The form of NAG popularized for training neural networks rewrites the update so that the gradient is computed at the current parameters while still capturing the lookahead correction, which fits the structure of stochastic gradient frameworks. In the stochastic setting the clean $O(1/k^2)$ theory does not transfer directly, since gradient noise dominates the deterministic acceleration, yet the Nesterov variant of momentum remains a robust default and is the basis of widely used optimizers. The lookahead idea also reappears in modern wrappers that periodically synchronize a fast inner optimizer with a slow set of weights.
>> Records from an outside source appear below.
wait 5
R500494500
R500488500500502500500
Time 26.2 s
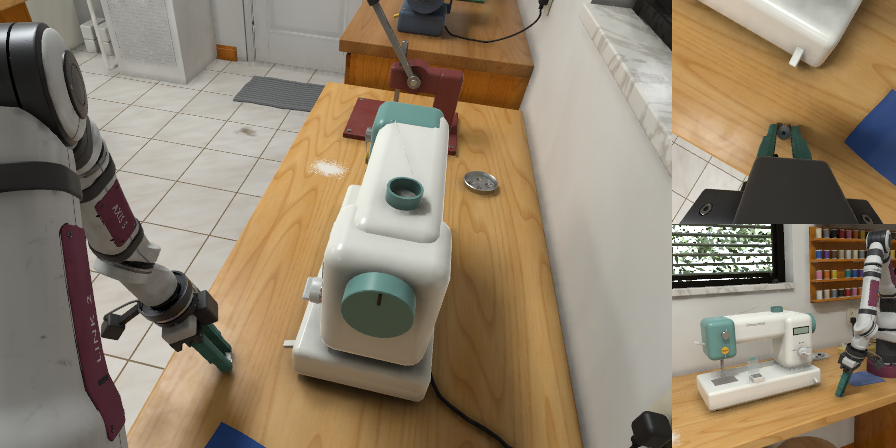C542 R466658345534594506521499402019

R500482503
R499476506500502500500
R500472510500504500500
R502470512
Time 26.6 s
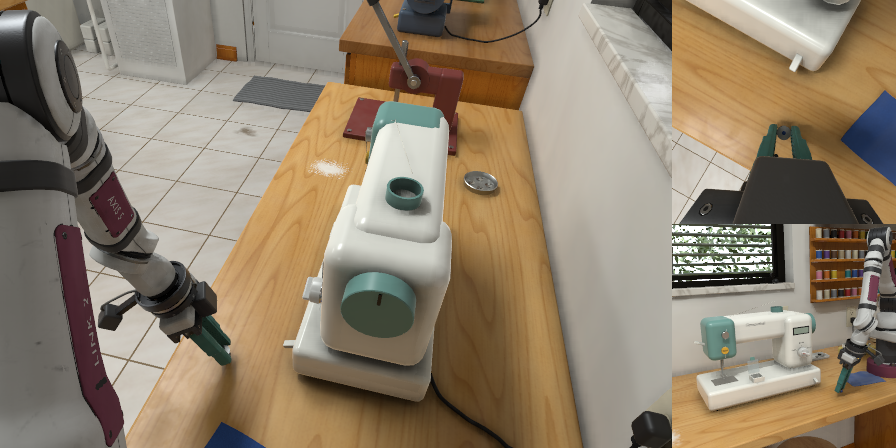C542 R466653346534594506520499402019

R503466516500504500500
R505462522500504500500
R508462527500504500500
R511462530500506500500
198.6.3 6.3 Choosing parameters

In the deterministic smooth convex case the step size $1/L$ and the prescribed momentum schedule require no tuning beyond an estimate of $L$, which can be found by backtracking line search. In the strongly convex case the optimal $\beta$ depends on $\kappa$, which is rarely known exactly; restarting or a conservative constant momentum near $0.9$ are common substitutes.

198.7 7. Implementation

The companion library ships a from-scratch, gradient-oracle based implementation in all three languages, exercised by a single shared parity fixture. The test objective is the strictly convex quadratic

\[ f(x) = \tfrac{1}{2} x^\top A x - b^\top x, \qquad A = \begin{bmatrix} 5 & 1 \\ 1 & 3 \end{bmatrix}, \quad b = \begin{bmatrix} 1 \\ 2 \end{bmatrix}, \]
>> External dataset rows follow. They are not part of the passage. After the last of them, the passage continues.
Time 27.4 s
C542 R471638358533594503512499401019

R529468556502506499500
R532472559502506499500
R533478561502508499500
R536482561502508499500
with gradient $\nabla f(x) = A x - b$ and unique minimizer $x^\star = A^{-1} b = [\tfrac{1}{14}, \tfrac{9}{14}]$. Its largest eigenvalue is $L = \lambda_{\max}(A) \approx 5.414$, so the step size $\eta = 1/6 < 1/L$ is admissible; the strongly convex form uses the round momentum $\beta = 1/2$. Both constants are clean rationals, so all three languages reproduce bit-for-bit identical iterates. nesterov_convex implements the two-sequence schedule of Section 4.3 and nesterov_momentum implements the velocity form of Section 4.1.

Code

import numpy as np
from aiinaction.ch193_nesterov import nesterov_convex, nesterov_momentum

A = np.array([[5.0, 1.0], [1.0, 3.0]])
b = np.array([1.0, 2.0])
grad = lambda x: A @ x - b           # gradient oracle for f(x) = 0.5 xᵀAx - bᵀx

L = np.linalg.eigvalsh(A).max()      # smoothness constant
res = nesterov_convex(grad, [0.0, 0.0], step_size=1.0 / L, tol=1e-10)
print(f"two-sequence  x = {np.round(res.x, 6)}  iters = {res.n_iter}")
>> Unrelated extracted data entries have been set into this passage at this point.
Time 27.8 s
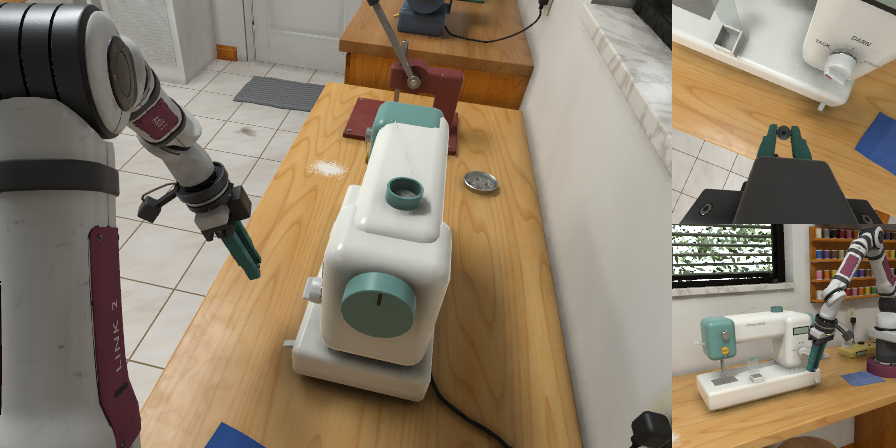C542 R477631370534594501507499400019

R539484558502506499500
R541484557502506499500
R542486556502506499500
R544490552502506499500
mu = np.linalg.eigvalsh(A).min()
kappa = L / mu
beta = (np.sqrt(kappa) - 1) / (np.sqrt(kappa) + 1)
res_m = nesterov_momentum(grad, [0.0, 0.0], step_size=1.0 / L, momentum=beta, tol=1e-10)
print(f"momentum form x = {np.round(res_m.x, 6)}  iters = {res_m.n_iter}")
print(f"exact minimizer x* = {np.round(np.linalg.solve(A, b), 6)}")

two-sequence  x = [0.071429 0.642857]  iters = 54
momentum form x = [0.071429 0.642857]  iters = 23
exact minimizer x* = [0.071429 0.642857]

using AIInAction.Ch193Nesterov
using LinearAlgebra

A = [5.0 1.0; 1.0 3.0]
b = [1.0, 2.0]
grad(x) = A * x .- b

L = maximum(eigvals(A))
res = nesterov_convex(grad, [0.0, 0.0], 1.0 / L; tol=1e-10)
println("two-sequence  x = ", round.(res.x, digits=6), "  iters = ", res.n_iter)

mu = minimum(eigvals(A))
beta = (sqrt(L / mu) - 1) / (sqrt(L / mu) + 1)
res_m = nesterov_momentum(grad, [0.0, 0.0], 1.0 / L, beta; tol=1e-10)
println("momentum form x = ", round.(res_m.x, digits=6), "  iters = ", res_m.n_iter)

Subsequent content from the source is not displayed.